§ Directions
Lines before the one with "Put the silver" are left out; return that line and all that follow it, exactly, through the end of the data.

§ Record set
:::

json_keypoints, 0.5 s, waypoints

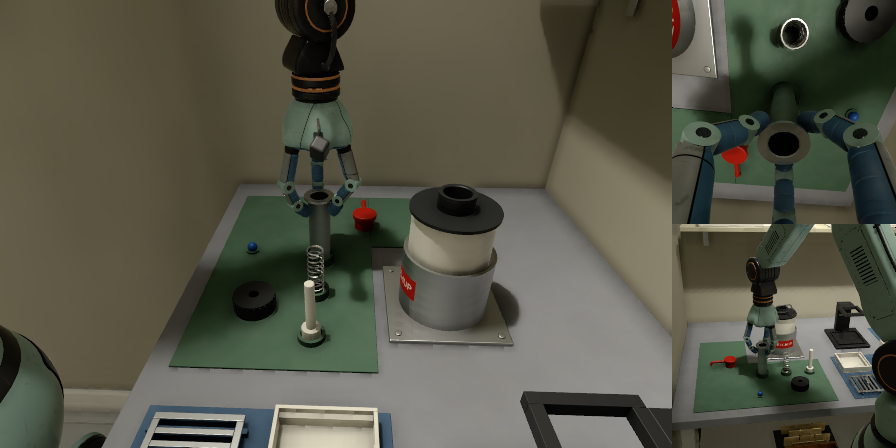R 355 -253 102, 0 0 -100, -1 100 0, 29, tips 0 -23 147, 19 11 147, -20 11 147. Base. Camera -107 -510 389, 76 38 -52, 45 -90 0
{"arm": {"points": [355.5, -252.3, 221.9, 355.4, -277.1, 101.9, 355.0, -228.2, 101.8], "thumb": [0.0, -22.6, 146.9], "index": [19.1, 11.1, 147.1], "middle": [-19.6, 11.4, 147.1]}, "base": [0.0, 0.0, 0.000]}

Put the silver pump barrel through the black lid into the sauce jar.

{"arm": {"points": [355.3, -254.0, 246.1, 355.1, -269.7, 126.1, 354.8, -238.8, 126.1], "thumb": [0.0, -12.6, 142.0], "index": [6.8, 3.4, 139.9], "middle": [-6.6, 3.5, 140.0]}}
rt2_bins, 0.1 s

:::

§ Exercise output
Put the silver pump barrel through the black lid into the sauce jar.

{"arm": {"points": [355.3, -254.0, 246.1, 355.1, -269.7, 126.1, 354.8, -238.8, 126.1], "thumb": [0.0, -12.6, 142.0], "index": [6.8, 3.4, 139.9], "middle": [-6.6, 3.5, 140.0]}}
rt2_bins, 0.1 s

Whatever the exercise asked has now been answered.